Write a program to find the node at which the intersection of two singly linked lists begins.

For example, the following two linked lists:

A:          a1 → a2
                   ↘
                     c1 → c2 → c3
                   ↗            
B:     b1 → b2 → b3

begin to intersect at node c1.

Notes:

• If the two linked lists have no intersection at all, return null.
• The linked lists must retain their original structure after the function returns.
• You may assume there are no cycles anywhere in the entire linked structure.
• Your code should preferably run in O(n) time and use only O(1) memory.
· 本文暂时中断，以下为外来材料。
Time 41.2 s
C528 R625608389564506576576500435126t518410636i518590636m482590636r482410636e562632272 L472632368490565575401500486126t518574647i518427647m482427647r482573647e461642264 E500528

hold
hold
我的解决方案是，先计算出两个链表的长度lengthA，lengthB，然后让较长链表的指针先next长度之差次，然后两个指针一块指向，比较地址是否一样，一样返回，否则为null。比如上例，pa、pb分别指向A、B链表的头。因为链表B比链表A的长度长1，所以先让pb下移1次，指向b2的位置，之后两个指针一块下移，判断地址相等。上代码

public ListNode getIntersectionNode(ListNode headA, ListNode headB) {
		ListNode pa = headA;
		ListNode pb = headB;
		int lengthA = lengthOfList(headA);
		int lengthB = lengthOfList(headB);
		if (lengthA - lengthB > 0) {
			for (int i = 0; i < lengthA-lengthB; i++) {
				pa = pa.next;
			}
		}
		if (lengthB - lengthA > 0) {
			for (int i = 0; i < lengthB-lengthA; i++) {
				pb = pb.next;
			};
		}
		while (pa != null && pb != null) {
			if (pa == pb) {
				return pa;
			}
			pa = pa.next;
			pb = pb.next;
		}
        return null;
    }
	public int lengthOfList(ListNode head) {
		ListNode p;
		int length=0;
		for (p = head; p != null; p = p.next) {
			length++;
		}
		return length;
	}

还有一种是环形链表性的解法，顺便也贴出来

public ListNode getIntersectionNode(ListNode headA, ListNode headB) {
		ListNode p1 = headA;
	    ListNode p2 = headB;

	    if (p1 == null || p2 == null) 
	    	return null;

	    while (p1 != null && p2 != null && p1 != p2) {
	        p1 = p1.next;
	        p2 = p2.next;
	        
	        if (p1 == p2) 
	        	return p1;
	      
	        if (p1 == null)
	        	p1 = headB;
	        if (p2 == null) 
	        	p2 = headA;
	    }
	    return p1;
    }